Recently, NYC experimental rock outfit The MortalProphets (helmed by John Beckmann) announced the forthcoming release of their sophomore LP, Dealey Plaza Blues, kicked off with the record's first two singles, title track "Dealey Plaza Blues" (with an accompanying video directed by Michele Civetta) and "Born Under a Bad Sign." Today, the band returns with the record’s third single release, "Down on Me."
"'Down On Me' is a traditional freedom song from the 1920s or earlier that became popular following its remake by Janis Joplin and Big Brother and the Holding Company. But the version I first heard was a very early recording by Eddie Head and His Family (1930), on the John Fahey compilation called American Primitive Vol 1: Raw Pre-war Gospel (Revenant 206). My version reimagines the song and turns it into an over-the-top electro-blues stomper."
Last year, The MortalProphets shared their debut LP, Me and the Devil, on which Beckmann joined forces with Irish musician and producer William Declan Lucey (Rubyhorse, Leftbank) to develop the record’s atmospheric, noisy sound. Additionally, it features collaborations with Morphine’s Dana Colley, vocalist Aoibheann Carey-Philpott, and more. Previously, The MortalProphets dropped an EP entitled Stomp the Devil, produced by David Sisko and featuring collaborations with Gary Lucas of Captain Beefheart.
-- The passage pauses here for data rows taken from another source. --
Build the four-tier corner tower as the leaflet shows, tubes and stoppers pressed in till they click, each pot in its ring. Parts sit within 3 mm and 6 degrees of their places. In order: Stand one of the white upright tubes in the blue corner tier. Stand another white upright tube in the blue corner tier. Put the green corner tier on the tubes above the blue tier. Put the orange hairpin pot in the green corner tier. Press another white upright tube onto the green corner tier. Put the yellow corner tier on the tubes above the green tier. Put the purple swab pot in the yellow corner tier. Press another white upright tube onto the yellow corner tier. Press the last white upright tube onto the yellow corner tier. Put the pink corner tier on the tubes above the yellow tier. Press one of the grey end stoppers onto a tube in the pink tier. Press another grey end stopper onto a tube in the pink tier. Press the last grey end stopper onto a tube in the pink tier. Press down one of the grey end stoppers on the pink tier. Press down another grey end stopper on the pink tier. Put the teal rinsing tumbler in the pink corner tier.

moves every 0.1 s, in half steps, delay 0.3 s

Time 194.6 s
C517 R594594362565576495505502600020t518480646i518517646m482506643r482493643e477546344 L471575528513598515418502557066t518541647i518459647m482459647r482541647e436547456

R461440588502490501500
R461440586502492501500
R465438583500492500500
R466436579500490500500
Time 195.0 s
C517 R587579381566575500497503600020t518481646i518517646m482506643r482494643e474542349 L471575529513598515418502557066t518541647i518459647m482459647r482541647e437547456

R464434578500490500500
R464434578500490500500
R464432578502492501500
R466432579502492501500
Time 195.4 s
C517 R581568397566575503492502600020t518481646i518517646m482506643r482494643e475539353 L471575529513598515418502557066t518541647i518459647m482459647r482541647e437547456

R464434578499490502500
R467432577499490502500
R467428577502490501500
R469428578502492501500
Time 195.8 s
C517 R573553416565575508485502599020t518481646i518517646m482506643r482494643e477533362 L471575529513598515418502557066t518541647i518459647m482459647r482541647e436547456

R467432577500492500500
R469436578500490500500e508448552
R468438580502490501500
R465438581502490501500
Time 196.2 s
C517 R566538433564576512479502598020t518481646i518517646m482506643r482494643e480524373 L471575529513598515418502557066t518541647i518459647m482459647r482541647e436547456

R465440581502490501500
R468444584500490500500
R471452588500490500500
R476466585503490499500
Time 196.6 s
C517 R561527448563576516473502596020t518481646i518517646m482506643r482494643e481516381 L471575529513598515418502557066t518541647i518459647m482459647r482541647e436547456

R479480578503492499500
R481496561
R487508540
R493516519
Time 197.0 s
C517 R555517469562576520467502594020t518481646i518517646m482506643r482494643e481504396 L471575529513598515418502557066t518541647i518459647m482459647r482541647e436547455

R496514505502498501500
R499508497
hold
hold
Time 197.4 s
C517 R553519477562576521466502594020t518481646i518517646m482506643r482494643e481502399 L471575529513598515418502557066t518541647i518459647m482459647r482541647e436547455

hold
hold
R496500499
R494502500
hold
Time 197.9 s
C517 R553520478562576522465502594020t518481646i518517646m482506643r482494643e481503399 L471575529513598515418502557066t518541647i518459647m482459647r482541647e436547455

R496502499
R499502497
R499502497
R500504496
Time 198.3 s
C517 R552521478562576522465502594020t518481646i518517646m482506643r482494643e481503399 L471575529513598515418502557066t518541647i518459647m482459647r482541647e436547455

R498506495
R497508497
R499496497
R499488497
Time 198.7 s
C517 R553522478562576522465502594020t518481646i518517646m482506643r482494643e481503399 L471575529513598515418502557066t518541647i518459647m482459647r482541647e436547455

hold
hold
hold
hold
Beckmann’s work is reflective of his multifarious pasts, both recent and distant. From his days amidst the template-breaking cultural scrum of NYC in the early 80s that were in turn set in place by his odd kid teenage years when the record store in the nearby mall would set aside all that weird German shit for him - Can, NEU!, Cluster et al - as well as records from challenging noiseniks like Throbbing Gristle and Cabaret Voltaire, Beckmann has long displayed that quality all visionary artists and composers must possess: a hunger for the new and, quite often, groundbreaking. Nurtured for decades, then, it’s no surprise that come 2021 when he’s introduced to Captain Beefheart alumnus Gary Lucas the path toward MortalProphets’ current sound found its guide, an influence on his process heard most clearly on the “Dealey Plaza Blues” itself, a hypnotic, dub-infused original that anchors the album like a Metal Box version of fractured Americana (an essence captured by the track’s avant-montage video shot by Michele Civetta and chock full of Zapruder, paranoia, grief, and conspiracy). In that context, Beckmann’s take on the not-so-new art forms here can perhaps seem an almost shocking development at first but, once heard, is better understood as something of a natural progression. From there it’s an almost inescapable conclusion that if Beckmann can do this to the blues and Otis Blackwell-penned rock’n’roll, there are really no limits to his talent.